Codebook Working Page

DDI 4 xml example - ICPSR Study 8344

Documenting DDI 4 Codebook View like ODM

-ODM Example

World Bank DDI 4 xml example

Documentation Recommendations

Clear guidance on where to start - DDI element, root

Clearly define what abstract classes mean

Define what attributes, properties, and relationships mean in the context of the model. This should be spelled out for the layperson with specific examples.

Annotation will also require guidance and when and where to use.

Specific guidance on creating IDs, by hand.

Clarification of what CollectonTypes mean, bags and sets.

Clear explanation of how to record what used to be part of the methodology section in DDI 2, such as sampling procedures, weighting, etc. The added flexibility of doing this in 4 means it needs more guidance.

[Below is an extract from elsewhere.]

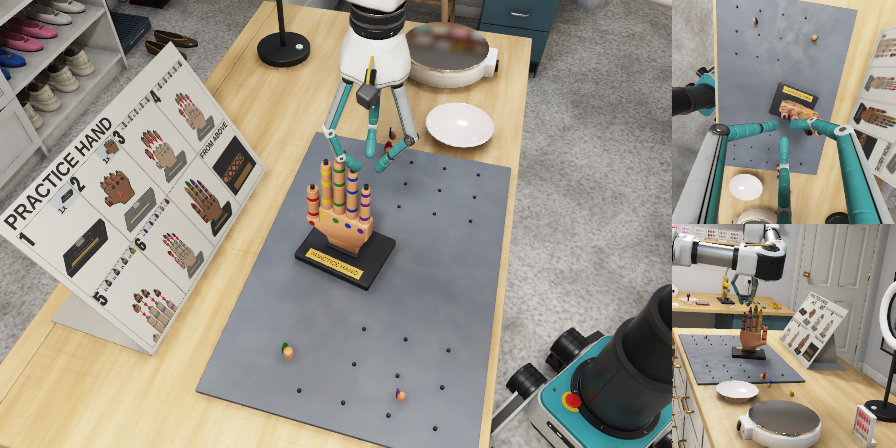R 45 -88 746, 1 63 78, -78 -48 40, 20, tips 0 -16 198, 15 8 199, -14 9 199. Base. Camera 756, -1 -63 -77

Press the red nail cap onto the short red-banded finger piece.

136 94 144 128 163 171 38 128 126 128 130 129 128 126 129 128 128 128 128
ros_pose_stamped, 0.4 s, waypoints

The relationships between instance, represented, and conceptual for both variables and questions needs to be made VERY clear.

Also, clear language around DataStore and the PhyscialLayout options.

Locators are buried quite deep. Clear language needed.

 Monday Notes: Click here to expand...

General:

Has a map in mind from 2 and 3. 

"This is even more complicated than 3.0"

The issues with cross-referencing and complication. See Thursday notes.

Specific questions: Where to start? What is the root element? Need a wrapper.

What is the attribute type of DDI element - look at attributes (manual process different)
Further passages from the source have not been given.